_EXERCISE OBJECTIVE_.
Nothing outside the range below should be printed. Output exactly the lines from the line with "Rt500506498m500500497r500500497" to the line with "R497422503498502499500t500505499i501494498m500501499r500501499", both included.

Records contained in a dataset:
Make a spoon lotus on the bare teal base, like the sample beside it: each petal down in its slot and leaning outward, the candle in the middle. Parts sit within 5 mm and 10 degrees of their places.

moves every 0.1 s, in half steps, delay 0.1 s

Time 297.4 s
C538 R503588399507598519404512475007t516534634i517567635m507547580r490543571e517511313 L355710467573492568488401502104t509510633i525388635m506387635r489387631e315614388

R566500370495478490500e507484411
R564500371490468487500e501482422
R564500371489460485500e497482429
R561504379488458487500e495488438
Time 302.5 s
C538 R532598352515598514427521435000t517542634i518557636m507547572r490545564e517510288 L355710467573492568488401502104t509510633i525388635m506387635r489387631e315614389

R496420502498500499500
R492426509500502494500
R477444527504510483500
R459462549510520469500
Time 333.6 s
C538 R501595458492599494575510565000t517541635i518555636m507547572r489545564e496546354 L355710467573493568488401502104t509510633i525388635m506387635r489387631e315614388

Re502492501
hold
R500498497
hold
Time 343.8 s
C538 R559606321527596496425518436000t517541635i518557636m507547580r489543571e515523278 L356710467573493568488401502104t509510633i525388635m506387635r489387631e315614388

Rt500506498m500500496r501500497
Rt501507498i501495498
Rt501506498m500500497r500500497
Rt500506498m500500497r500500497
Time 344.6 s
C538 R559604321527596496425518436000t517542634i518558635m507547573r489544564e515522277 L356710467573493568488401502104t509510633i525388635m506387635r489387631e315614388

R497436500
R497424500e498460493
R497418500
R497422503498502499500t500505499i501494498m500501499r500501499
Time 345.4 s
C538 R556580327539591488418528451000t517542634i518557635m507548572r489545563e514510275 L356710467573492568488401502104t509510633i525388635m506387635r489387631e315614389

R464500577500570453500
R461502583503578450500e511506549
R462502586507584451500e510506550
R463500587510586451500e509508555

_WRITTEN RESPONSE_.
Rt500506498m500500497r500500497
Time 344.6 s
C538 R559604321527596496425518436000t517542634i518558635m507547573r489544564e515522277 L356710467573493568488401502104t509510633i525388635m506387635r489387631e315614388

R497436500
R497424500e498460493
R497418500
R497422503498502499500t500505499i501494498m500501499r500501499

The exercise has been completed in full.